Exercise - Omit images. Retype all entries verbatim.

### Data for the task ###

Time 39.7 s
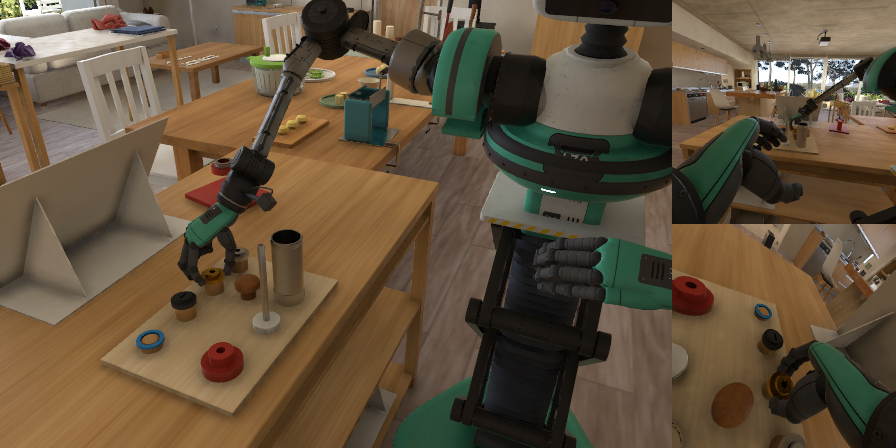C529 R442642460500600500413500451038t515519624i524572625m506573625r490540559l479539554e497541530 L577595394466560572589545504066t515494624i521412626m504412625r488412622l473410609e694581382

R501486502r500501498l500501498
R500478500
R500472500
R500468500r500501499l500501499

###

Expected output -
Time 39.7 s
C529 R442642460500600500413500451038t515519624i524572625m506573625r490540559l479539554e497541530 L577595394466560572589545504066t515494624i521412626m504412625r488412622l473410609e694581382

R501486502r500501498l500501498
R500478500
R500472500
R500468500r500501499l500501499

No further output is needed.